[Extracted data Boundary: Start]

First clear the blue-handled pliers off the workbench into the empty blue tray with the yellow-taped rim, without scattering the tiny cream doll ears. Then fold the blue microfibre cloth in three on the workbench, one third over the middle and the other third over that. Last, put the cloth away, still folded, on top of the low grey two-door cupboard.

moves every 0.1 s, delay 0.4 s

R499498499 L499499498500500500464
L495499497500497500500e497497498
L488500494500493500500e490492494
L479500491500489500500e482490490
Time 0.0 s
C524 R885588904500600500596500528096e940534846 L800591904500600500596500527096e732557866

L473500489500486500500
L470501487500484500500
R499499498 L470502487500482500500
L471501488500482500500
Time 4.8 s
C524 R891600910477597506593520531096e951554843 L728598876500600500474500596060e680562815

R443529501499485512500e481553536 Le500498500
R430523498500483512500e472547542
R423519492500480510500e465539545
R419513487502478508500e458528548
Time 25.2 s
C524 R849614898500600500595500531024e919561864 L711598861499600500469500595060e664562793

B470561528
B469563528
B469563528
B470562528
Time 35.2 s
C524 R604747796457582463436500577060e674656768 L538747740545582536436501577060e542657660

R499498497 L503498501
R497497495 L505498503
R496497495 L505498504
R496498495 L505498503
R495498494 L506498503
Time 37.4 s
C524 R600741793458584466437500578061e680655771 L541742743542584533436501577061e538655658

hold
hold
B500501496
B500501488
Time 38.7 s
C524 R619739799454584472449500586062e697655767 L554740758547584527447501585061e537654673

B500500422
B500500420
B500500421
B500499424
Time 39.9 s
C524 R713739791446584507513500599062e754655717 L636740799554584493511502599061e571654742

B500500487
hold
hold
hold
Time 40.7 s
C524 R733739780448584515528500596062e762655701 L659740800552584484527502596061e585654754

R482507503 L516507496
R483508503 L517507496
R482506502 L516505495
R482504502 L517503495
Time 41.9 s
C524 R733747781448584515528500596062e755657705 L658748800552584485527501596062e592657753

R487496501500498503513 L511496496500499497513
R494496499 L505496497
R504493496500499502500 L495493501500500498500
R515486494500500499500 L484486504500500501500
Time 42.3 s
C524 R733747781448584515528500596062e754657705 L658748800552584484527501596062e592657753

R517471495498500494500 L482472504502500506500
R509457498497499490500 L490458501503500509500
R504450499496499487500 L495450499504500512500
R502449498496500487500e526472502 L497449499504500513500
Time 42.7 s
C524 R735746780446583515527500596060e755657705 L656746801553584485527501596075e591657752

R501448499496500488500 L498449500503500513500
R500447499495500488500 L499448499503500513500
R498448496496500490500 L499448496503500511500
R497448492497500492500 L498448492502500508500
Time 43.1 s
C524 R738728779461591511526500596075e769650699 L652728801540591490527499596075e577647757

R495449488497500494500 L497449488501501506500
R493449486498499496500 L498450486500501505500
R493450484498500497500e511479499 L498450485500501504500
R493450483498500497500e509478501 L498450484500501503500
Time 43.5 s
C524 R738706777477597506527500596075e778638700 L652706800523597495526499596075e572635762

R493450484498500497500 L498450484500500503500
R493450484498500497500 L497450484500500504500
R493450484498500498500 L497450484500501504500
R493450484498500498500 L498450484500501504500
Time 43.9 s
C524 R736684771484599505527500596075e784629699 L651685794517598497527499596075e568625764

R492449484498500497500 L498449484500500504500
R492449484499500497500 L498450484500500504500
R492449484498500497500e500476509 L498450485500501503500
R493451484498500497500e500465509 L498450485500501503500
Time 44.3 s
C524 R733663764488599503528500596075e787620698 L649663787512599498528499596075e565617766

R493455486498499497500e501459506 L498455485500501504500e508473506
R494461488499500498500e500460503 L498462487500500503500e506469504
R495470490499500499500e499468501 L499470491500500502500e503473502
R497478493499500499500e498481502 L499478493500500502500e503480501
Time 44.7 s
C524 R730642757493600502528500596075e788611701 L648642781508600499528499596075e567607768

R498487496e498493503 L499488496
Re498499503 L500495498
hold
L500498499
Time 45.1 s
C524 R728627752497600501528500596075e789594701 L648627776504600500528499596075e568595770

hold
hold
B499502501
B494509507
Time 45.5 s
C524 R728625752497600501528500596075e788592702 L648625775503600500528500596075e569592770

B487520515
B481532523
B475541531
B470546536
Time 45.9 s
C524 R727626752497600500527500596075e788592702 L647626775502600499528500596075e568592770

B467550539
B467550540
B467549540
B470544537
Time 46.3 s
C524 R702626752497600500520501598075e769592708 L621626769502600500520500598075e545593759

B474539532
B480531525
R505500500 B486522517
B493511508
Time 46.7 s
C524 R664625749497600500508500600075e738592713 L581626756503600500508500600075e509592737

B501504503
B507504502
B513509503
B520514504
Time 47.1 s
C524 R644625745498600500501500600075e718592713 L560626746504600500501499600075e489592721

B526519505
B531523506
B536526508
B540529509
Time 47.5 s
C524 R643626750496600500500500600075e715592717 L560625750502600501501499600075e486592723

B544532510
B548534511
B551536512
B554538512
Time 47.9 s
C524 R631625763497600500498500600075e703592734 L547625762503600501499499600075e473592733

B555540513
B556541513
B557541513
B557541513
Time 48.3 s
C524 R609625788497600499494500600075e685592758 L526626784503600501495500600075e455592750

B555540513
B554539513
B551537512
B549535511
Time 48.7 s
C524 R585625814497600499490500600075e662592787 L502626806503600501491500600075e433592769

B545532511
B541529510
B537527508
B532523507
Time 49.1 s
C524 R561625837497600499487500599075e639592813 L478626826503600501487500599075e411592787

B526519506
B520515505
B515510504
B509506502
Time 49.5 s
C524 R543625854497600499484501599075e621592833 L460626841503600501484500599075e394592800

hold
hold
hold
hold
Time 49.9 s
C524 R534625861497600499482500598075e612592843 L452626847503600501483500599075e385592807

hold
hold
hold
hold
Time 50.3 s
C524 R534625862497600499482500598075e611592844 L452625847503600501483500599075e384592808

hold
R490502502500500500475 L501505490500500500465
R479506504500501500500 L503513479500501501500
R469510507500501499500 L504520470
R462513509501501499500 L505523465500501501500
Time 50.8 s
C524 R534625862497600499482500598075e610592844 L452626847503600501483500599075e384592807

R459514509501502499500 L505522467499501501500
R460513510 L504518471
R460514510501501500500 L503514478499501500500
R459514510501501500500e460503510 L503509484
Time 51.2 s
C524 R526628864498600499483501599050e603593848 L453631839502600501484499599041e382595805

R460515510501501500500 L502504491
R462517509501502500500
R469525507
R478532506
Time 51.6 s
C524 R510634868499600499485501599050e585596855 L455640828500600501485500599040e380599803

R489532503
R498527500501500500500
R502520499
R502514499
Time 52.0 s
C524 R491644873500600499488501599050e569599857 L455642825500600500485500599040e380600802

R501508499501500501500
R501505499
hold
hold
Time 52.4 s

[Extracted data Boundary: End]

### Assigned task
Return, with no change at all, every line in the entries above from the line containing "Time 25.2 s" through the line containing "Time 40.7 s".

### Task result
Time 25.2 s
C524 R849614898500600500595500531024e919561864 L711598861499600500469500595060e664562793

B470561528
B469563528
B469563528
B470562528
Time 35.2 s
C524 R604747796457582463436500577060e674656768 L538747740545582536436501577060e542657660

R499498497 L503498501
R497497495 L505498503
R496497495 L505498504
R496498495 L505498503
R495498494 L506498503
Time 37.4 s
C524 R600741793458584466437500578061e680655771 L541742743542584533436501577061e538655658

hold
hold
B500501496
B500501488
Time 38.7 s
C524 R619739799454584472449500586062e697655767 L554740758547584527447501585061e537654673

B500500422
B500500420
B500500421
B500499424
Time 39.9 s
C524 R713739791446584507513500599062e754655717 L636740799554584493511502599061e571654742

B500500487
hold
hold
hold
Time 40.7 s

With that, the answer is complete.